On the other hand, let’s suppose you know a thing or two about asparagus and cancer. May be there’s a molecule X in asparagus that has been linked to cancer in a number of credible studies. And here you read it again that X is up to no good. Your alternative hypothesis to the causal link is that X doesn’t cause cancer. Yes, of course it’s Daily Mail, but you follow it up (you wouldn’t normally). And you raise your confidence in the causal hypothesis. Why? Because correlation is evidence for causation and counterevidence against lack of causation. So the posterior odds \( \frac{\mathbb{P(\text{causality} | \text{correlation})}} {\mathbb{P(\neg\text{causality} | \text{correlation})}} \) have increased. End result is different this time: you are more convinced in the causality.
The fact that same new knowledge can result in different beliefs is covered by E.T. Jaynes in Chapter 6: Elementary parameter estimation. It highlights the importance of prior knowledge.

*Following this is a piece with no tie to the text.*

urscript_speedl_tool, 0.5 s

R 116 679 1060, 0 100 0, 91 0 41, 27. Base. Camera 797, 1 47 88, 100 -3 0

In the second case the adage about causality doesn’t seem to apply. The fact is whether a correlation implies a causal effect is highly dependant on your alternative hypothesis. In many many cases, a causal link is the most plausible explanation. Which can only be shown via correlations. And so, in general, the adage is wrong. But here’s the worrying bit: we insist on spreading the adage further without explaining the above subtleties.
My preliminary fix would be amending the saying like so: “correlation doesn’t imply causation when there’s an alternative explanation”. The fix is needed because I dislike fully general counter arguments. They empower people with an ability to reject inconvenient truths: “Oh look, they are trying to prove me wrong! Nice try, but correlation doesn’t imply causation anyway.” The emphasis on the alternative is crucial, I tried explaining it above, but consult Chapter 4: Elementary Hypothesis Testing if it wasn’t clear: it has all the missing details, including actual calculations.
How could my fix help? The rejecter of the claim is now obliged to propose that there’s something hidden going on. It could very well be that she is sceptical of the source or that she believes that an alternative explanation will soon be found. Such rejections are more useful (and could easily be valid): they indicate that there is no productive resolution to the disagreement at the moment. Providing more and more evidence at this very stage would be an exercise in futility. However, one must bear “absence of evidence is evidence of absence” in mind. As time goes on and there’s no sensible alternative on the horizon, one must accept that the probability of the causal link is increasing…
By the way, the alternative text on the xkcd comic which I used as a tagline is the following: “Correlation doesn’t \(\text{imply}_d\) causation, but it does waggle its eyebrows suggestively and gesture furtively while mouthing ‘look over there’.”
I hope this has been interesting and you are curious about E. T. Jaynes’s book now. Bye for now!